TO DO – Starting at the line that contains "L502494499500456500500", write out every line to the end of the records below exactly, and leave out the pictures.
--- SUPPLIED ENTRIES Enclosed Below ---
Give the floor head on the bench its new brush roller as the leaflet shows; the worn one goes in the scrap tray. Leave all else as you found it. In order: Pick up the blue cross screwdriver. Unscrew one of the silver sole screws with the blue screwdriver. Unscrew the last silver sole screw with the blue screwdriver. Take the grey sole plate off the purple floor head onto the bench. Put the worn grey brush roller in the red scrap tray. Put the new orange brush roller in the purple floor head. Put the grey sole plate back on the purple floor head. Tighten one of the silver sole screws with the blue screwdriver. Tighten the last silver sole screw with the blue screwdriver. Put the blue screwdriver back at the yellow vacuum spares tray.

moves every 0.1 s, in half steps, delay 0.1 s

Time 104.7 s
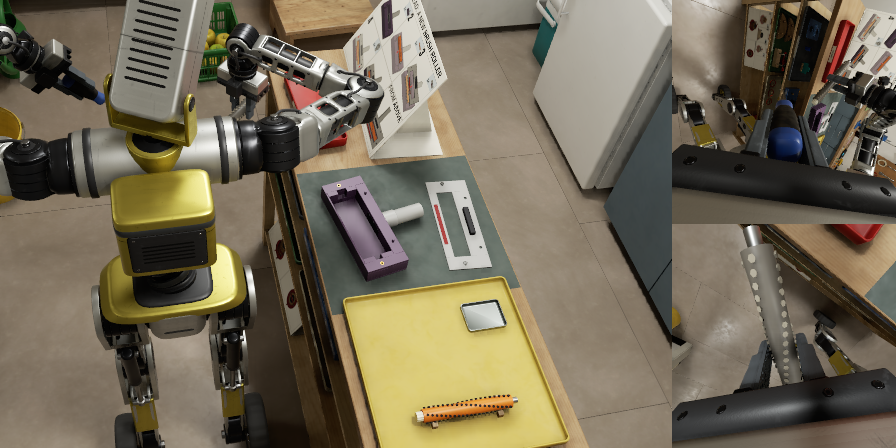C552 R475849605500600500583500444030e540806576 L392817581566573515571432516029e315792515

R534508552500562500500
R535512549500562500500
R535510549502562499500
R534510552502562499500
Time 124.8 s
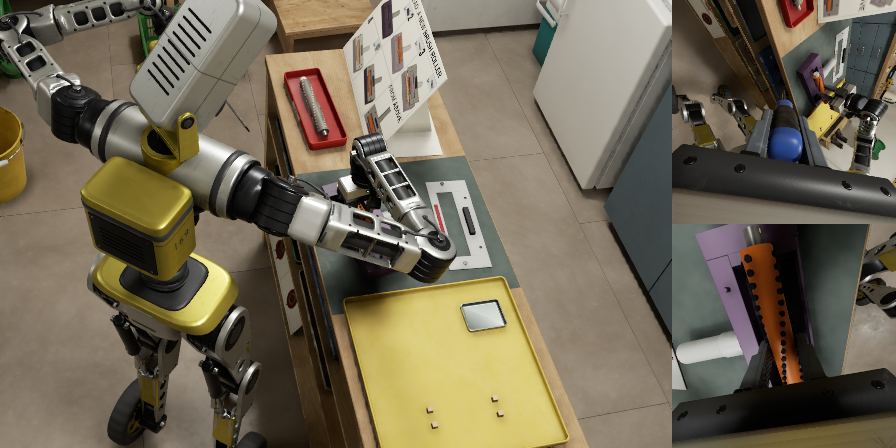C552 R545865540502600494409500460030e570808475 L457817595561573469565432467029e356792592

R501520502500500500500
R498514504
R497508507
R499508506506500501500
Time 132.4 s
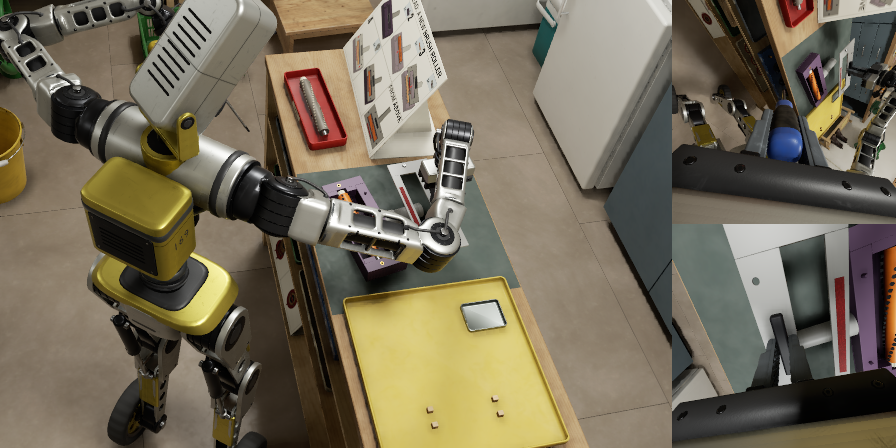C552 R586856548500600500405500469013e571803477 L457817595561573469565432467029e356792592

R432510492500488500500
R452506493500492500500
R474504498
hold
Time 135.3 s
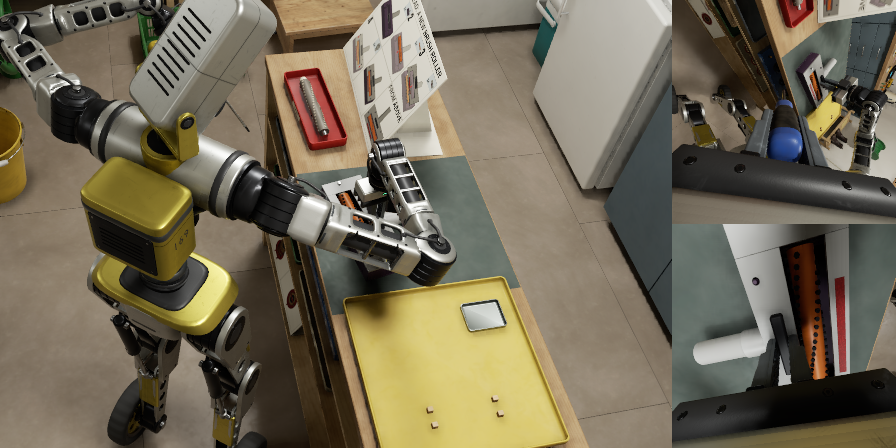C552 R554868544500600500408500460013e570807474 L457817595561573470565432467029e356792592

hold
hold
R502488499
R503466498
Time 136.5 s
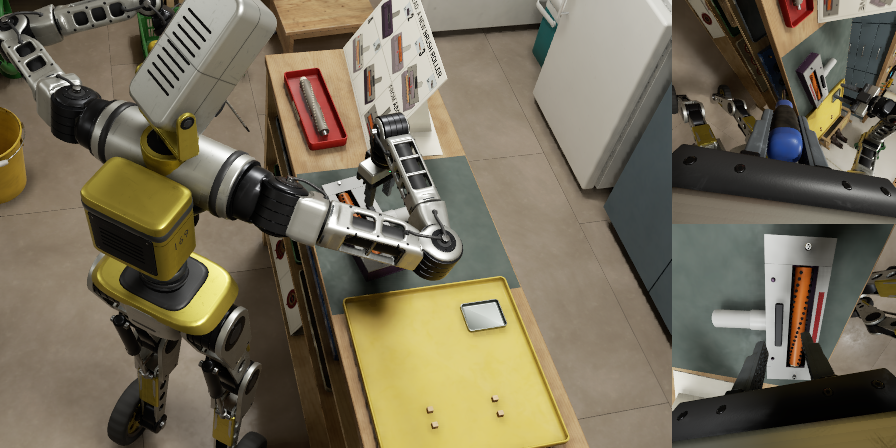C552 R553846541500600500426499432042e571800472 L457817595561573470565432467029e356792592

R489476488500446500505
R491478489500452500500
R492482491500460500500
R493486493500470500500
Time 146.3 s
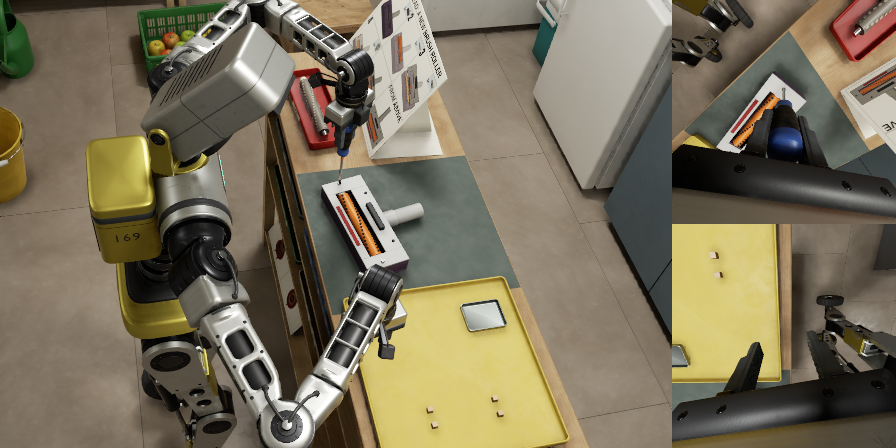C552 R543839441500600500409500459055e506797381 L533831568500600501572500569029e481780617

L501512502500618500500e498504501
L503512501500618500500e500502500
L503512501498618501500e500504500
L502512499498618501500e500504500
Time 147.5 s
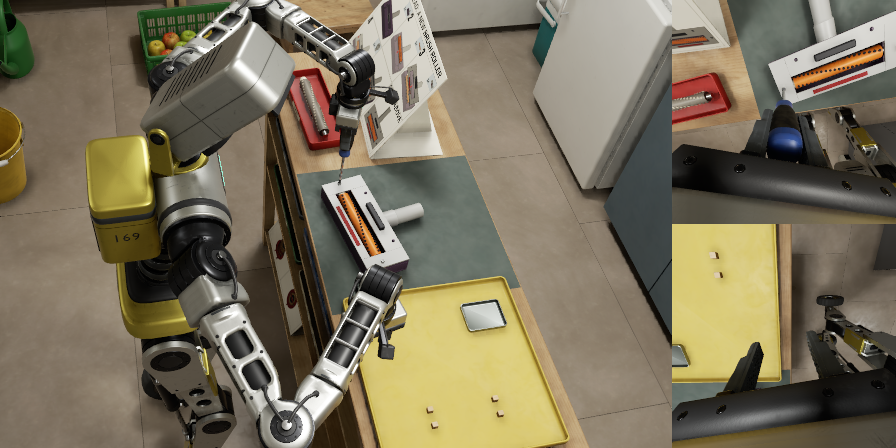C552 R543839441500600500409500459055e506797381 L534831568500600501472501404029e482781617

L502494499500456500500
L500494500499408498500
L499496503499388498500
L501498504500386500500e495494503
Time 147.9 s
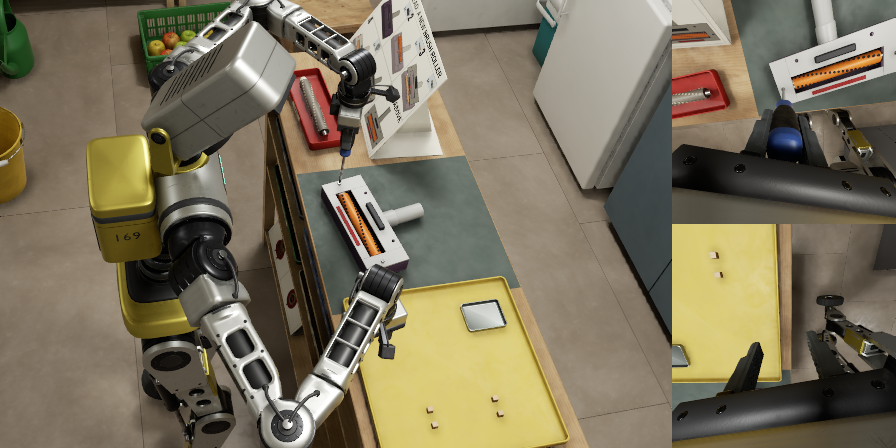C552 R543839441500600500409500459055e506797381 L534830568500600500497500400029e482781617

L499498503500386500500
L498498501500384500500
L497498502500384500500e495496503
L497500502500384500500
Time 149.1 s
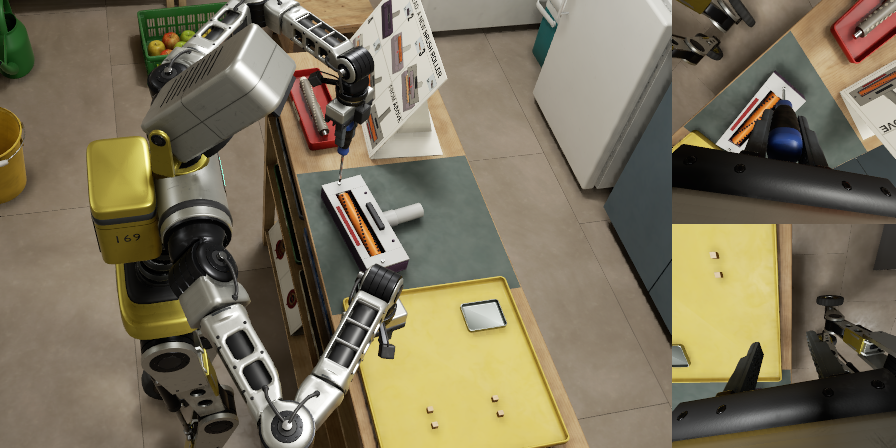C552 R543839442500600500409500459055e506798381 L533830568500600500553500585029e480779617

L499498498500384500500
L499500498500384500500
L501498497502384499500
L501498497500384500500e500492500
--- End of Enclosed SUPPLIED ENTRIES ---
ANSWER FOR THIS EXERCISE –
L502494499500456500500
L500494500499408498500
L499496503499388498500
L501498504500386500500e495494503
Time 147.9 s
C552 R543839441500600500409500459055e506797381 L534830568500600500497500400029e482781617

L499498503500386500500
L498498501500384500500
L497498502500384500500e495496503
L497500502500384500500
Time 149.1 s
C552 R543839442500600500409500459055e506798381 L533830568500600500553500585029e480779617

L499498498500384500500
L499500498500384500500
L501498497502384499500
L501498497500384500500e500492500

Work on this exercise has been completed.